2024 Abstracts

ESS-DIVE: Enabling Integration Across Diverse Environmental Systems Science Data


Joan Damerow1* (JoanDamerow@lbl.gov), Shreyas Cholia2, Deb Agarwal2, Matthew Brooke3, Madison Burrus1, Hesham Elbashandy2, Valerie Hendrix2, Matthew B. Jones3, Mario Melara2, Rushiraj Nenuji3, Fianna O’Brien2, Dylan O’Ryan1, Sarah Poon2, Emily Robles1, Shalki Shrivastava2, Jing Tao3, Karen Whitenack2, Catherine Wong2, Charuleka Varadharajan1


1Earth and Environmental Sciences Area, Lawrence Berkeley National Laboratory, Berkeley, CA; 2Scientific Data Division, Lawrence Berkeley National Laboratory, Berkeley, CA; 3National Center for Ecological Research and Synthesis, Santa Barbara, CA



The ESS Data Infrastructure for a Virtual Ecosystem (ESS-DIVE) is a data repository designed for the U.S. DOE’s ESS program. ESS-DIVE enables collection, storage, management, and sharing of a variety of observational, experimental, and modeling data generated across the program. The volume, complexity, and diversity of these interdisciplinary data present unique integration challenges.

Researchers discuss how ESS-DIVE approaches data integration across these datasets and with other data systems.

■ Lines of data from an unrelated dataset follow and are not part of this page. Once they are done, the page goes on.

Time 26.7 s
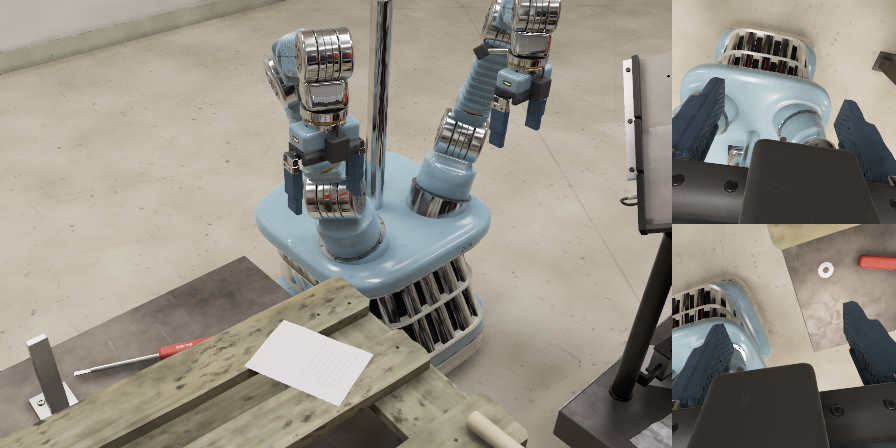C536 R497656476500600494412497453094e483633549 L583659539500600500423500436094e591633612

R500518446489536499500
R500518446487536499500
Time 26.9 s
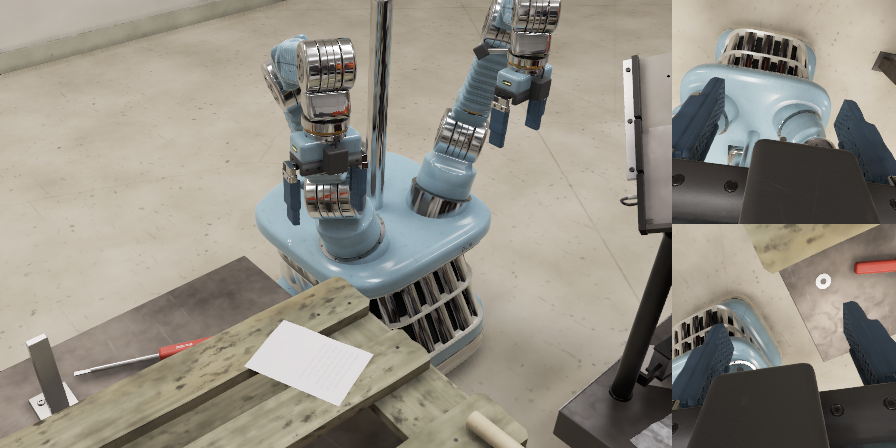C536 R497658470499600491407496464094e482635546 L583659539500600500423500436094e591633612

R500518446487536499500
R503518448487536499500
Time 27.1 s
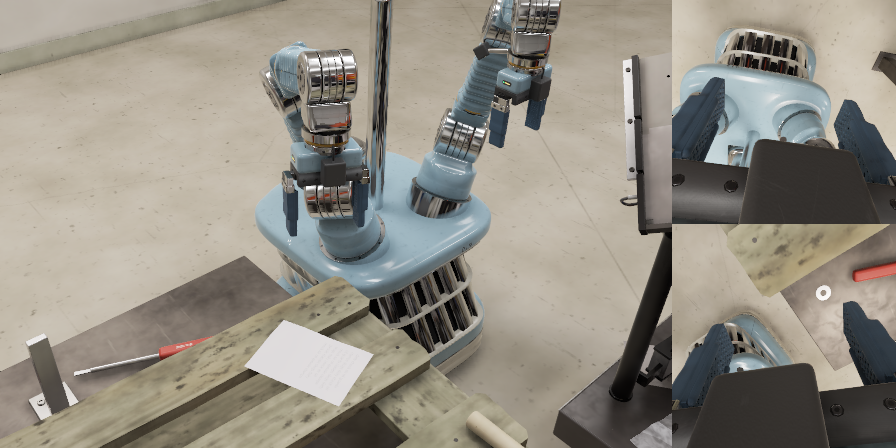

Metadata in ESS-DIVE are published in a number of formats, including the JSON-LD format, which allows the data to be easily ingested and understood by external systems (e.g., Google Dataset Search, OSTI, Data.gov etc.). ESS-DIVE provides a systematic method for linking datasets from other recognized data providers. This allows metadata to be searchable in ESS-DIVE, while linking out to externally managed data products. In order to track and relate sample data across systems, researchers encourage the use of common standards for sample data identifiers, such as the International Generic Sample Number (IGSN). ESS-DIVE works closely with ESS Scientists to promote adoption of standard data reporting formats, which researchers are using to develop tools for data validation, advanced search within data files, and data synthesis.

ESS-DIVE offers project-specific features that allow researchers to collaborate and share data within their teams efficiently. Project data portals allow you to create a collection of project datasets along with contextual information, making project data more findable and accessible. ESS-DIVE also supports a secondary storage layer to serve very large, hierarchical datasets. This allows users to directly browse and access large volumes of data over the web, and efficiently move data between sites using a high-performance data transfer service–Globus. ESS-DIVE is integrated with DataONE, a federation of interoperable data repositories facilitating open science and data discovery.